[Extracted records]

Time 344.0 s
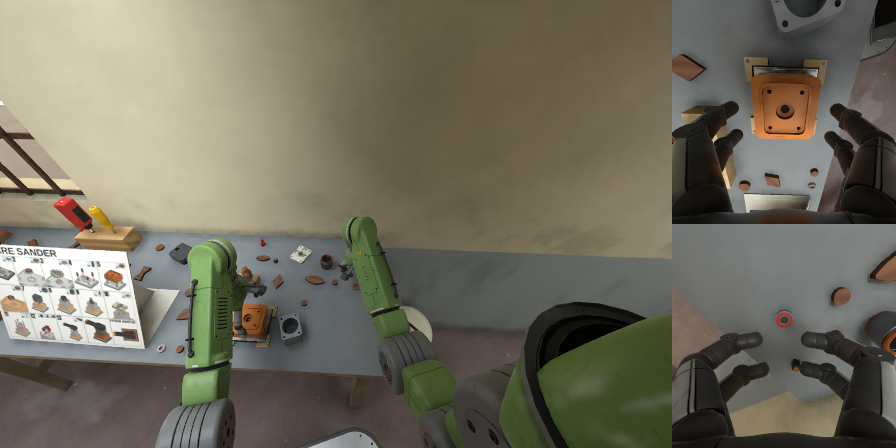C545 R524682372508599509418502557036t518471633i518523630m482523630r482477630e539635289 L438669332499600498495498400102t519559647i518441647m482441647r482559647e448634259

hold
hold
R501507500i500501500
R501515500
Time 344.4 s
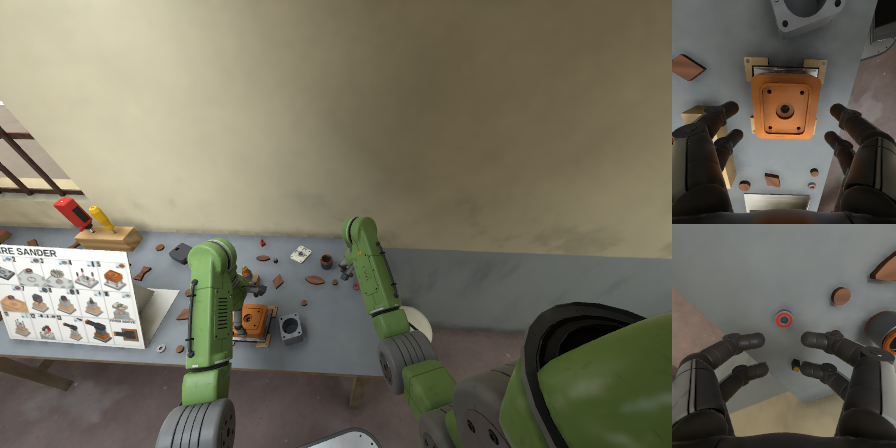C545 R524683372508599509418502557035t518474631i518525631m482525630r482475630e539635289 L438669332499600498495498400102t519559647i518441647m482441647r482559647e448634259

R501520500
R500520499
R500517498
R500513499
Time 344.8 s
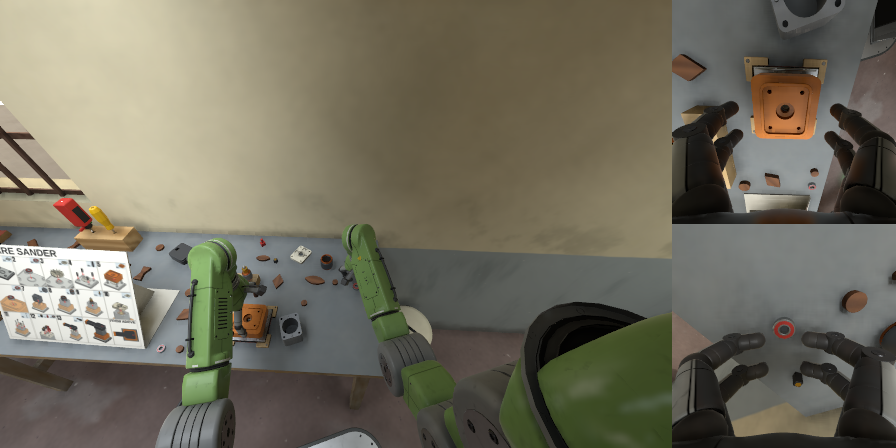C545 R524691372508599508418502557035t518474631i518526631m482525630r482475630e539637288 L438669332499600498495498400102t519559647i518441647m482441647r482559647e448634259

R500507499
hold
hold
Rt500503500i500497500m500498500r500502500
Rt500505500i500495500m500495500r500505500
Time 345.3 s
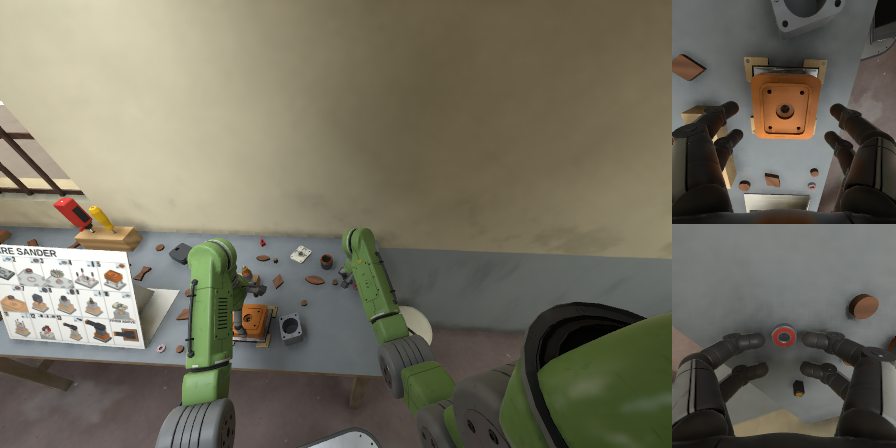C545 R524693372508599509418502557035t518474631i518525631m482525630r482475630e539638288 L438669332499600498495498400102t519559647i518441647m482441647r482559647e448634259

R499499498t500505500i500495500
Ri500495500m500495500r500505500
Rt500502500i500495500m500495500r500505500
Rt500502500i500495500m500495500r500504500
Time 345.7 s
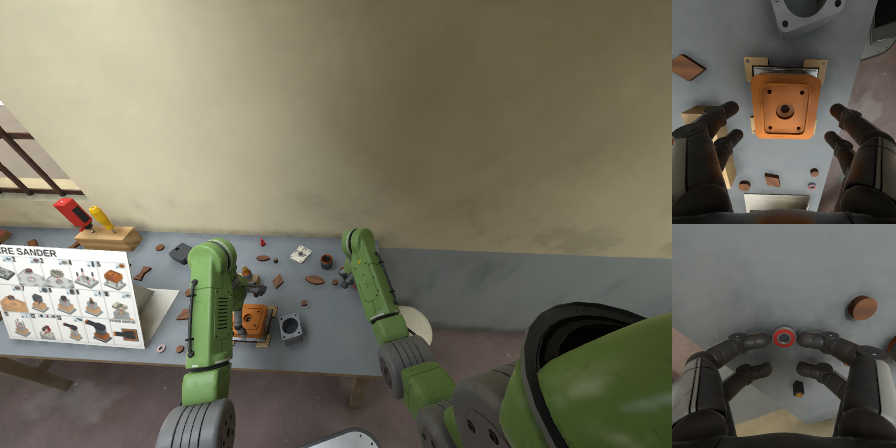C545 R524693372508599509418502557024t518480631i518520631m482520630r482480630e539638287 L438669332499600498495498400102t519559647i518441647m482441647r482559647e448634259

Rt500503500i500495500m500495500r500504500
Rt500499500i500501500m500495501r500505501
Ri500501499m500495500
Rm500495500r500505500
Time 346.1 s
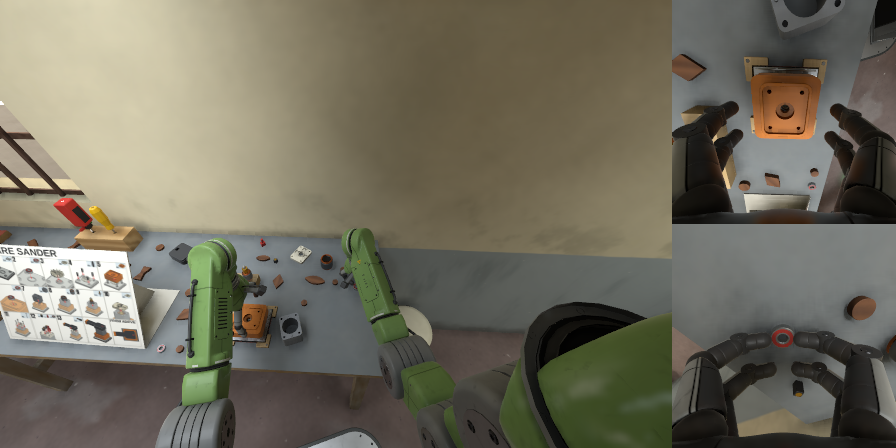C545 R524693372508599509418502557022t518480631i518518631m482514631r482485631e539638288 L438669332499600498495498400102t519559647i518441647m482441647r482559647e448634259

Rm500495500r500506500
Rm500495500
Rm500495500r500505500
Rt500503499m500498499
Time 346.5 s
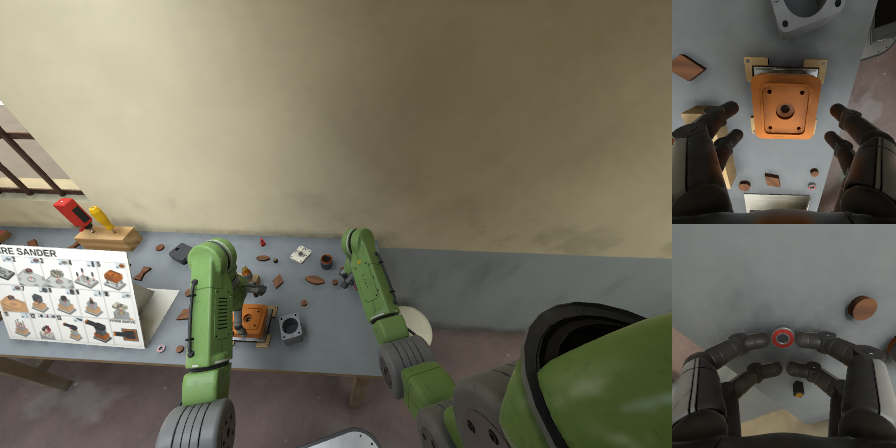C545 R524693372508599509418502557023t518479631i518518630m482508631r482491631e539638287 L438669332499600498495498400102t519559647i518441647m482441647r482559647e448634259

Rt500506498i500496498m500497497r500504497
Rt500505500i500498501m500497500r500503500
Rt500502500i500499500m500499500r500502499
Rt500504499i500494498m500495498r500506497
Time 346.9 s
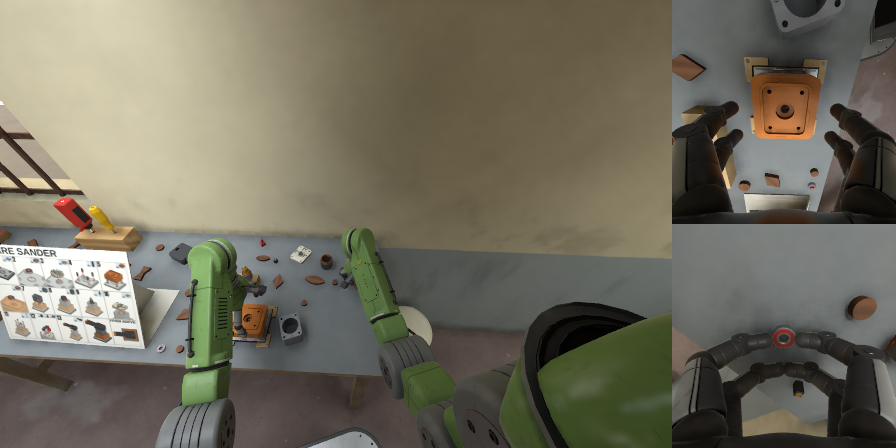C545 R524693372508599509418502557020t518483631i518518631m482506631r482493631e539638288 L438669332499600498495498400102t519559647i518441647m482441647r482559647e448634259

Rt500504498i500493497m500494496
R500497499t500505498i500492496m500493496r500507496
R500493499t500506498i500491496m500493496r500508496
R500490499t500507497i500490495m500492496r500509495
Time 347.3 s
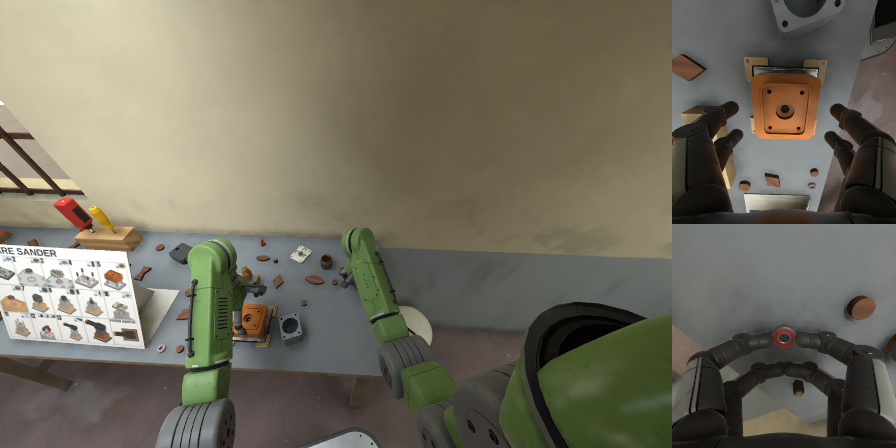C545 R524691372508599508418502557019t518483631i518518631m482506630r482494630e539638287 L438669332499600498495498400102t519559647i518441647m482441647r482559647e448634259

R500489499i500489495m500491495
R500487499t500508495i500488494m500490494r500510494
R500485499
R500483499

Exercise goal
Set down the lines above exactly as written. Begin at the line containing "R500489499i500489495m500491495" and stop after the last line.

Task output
R500489499i500489495m500491495
R500487499t500508495i500488494m500490494r500510494
R500485499
R500483499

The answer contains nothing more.